MARTA - Foi leviandade. Pura leviandade. Poderia ter criado a filha e ao mesmo tempo seguido sua carreira. (GINA TEM OUTRO ACESSO DE CHORO. MARTA FICA COM PENA) Está bem!  Sei que o autor exagerou nas tintas, mas devo confessar que estou torcendo para que o Mário Santana finalmente descubra o amor ao lado da Dolores Fátima; uma mulher honesta, compreensiva, amiga, companheira de todas as horas e que acima de tudo nunca o abandonou. (EMOCIONADA) É tão bonito o amor que ela sente por ele! Nunca vi alguém amar tanto sem pedir nada em troca. Que desprendimento! É lindo!  (EMPOLGADA) E naquela cena em que você levou a filha para ela criar, hein? Dolores recebeu a criança nos braços com tanto amor e carinho, mesmo sabendo que aquela era a prova de que o Mário nunca a havia amado de verdade. Criou a menina como se fosse sua própria filha. Tempos depois, quando aquela criança já é uma mocinha, a leva para que conheça sua verdadeira mãe e então decida com qual das duas ficar. Fico até arrepiada com essa história. (ENCARA GINA) É contra essa mulher que quer que eu torça esta noite? Não, eu não posso. Esta noite, quando for apresentado o último capítulo, Mário Santana fica com Dolores Fátima!
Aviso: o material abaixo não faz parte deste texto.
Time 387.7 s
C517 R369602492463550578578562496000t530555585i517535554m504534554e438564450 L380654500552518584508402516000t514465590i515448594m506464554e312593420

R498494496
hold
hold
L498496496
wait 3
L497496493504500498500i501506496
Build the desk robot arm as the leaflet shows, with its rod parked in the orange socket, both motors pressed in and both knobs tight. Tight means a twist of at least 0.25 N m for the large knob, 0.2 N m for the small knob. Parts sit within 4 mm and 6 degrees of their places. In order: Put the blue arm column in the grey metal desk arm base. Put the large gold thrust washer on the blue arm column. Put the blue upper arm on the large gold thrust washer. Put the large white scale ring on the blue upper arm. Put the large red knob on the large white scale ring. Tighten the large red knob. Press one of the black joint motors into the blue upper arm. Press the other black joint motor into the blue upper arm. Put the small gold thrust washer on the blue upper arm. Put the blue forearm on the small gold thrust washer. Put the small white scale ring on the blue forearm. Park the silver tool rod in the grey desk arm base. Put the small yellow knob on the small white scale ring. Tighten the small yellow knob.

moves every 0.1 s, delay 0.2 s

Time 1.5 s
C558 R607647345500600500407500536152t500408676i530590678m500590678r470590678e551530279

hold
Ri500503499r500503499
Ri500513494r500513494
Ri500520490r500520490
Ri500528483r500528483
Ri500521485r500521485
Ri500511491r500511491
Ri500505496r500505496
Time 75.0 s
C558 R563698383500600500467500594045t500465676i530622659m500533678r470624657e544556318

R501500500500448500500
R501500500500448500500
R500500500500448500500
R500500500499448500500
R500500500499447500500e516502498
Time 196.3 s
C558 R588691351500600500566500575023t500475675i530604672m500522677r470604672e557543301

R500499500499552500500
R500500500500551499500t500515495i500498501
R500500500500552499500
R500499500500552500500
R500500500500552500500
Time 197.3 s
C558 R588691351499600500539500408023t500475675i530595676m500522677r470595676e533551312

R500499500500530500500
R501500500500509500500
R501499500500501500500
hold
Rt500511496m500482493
GINA GERMANO - (LEVANTA E VAI SAINDO) Adeus, Marta!

MARTA - Não, não vai ainda.

GINA GERMANO - Preciso ir. Pensei que pudesse me ajudar, mas pelo que vejo vou ter que amargar minha derrota esta noite.  (DRAMÁTICA) Ficarei a ver navios!

MARTA - Coitada!

GINA GERMANO - (TRÁGICA) Se meu final não for ao lado do Mário, prefiro a morte!

MARTA - Também não é assim. Tragédia no último capítulo nunca deu certo. (AMÁVEL) O autor pode te arrumar um novo pretendente.

GINA GERMANO - Como assim?

MARTA - É muito comum a personagem fazer uma viagem e conhecer um novo amor ou de repente descobrir-se apaixonada por alguém com quem convivia há muito tempo e gostava sem perceber. Não se preocupe! Em novela tudo é possível. De uma cena para outra tudo pode mudar. É verdade que o autor recebeu muitas cartas pedindo um castigo para Gina Germano no final da história, mas...

GINA GERMANO - O que foi que você disse?

MARTA - O público quer o seu castigo no último capítulo.

GINA GERMANO - Quer dizer que todos pensam que sou a vilã da história?

MARTA - Exatamente.

GINA GERMANO – (COM DESPREZO) Quem esse tal “público” pensa que é?

MARTA - No mínimo a garantia do sucesso da novela. Sem o público não há novela que resista no ar.

GINA GERMANO - Idiotas! Imbecis! Gentinha!

MARTA - Não ofende!

GINA GERMANO - Desculpe. (PAUSA) E você? Quer me ver castigada também?

MARTA - Sim.

GINA GERMANO - (CHOCADA) O quê?

MARTA - Isso mesmo. Você foi muito mau caráter. Abandonou o Mário, a filha e se casou por interesse com o Oscar Pedro, destruindo a vida do coitado.

GINA GERMANO - Coitado?

MARTA - Oscar Pedro era um dos atores mais respeitados do Brasil quando se casou com você. Hoje não passa de um bêbado, uma sombra do que foi.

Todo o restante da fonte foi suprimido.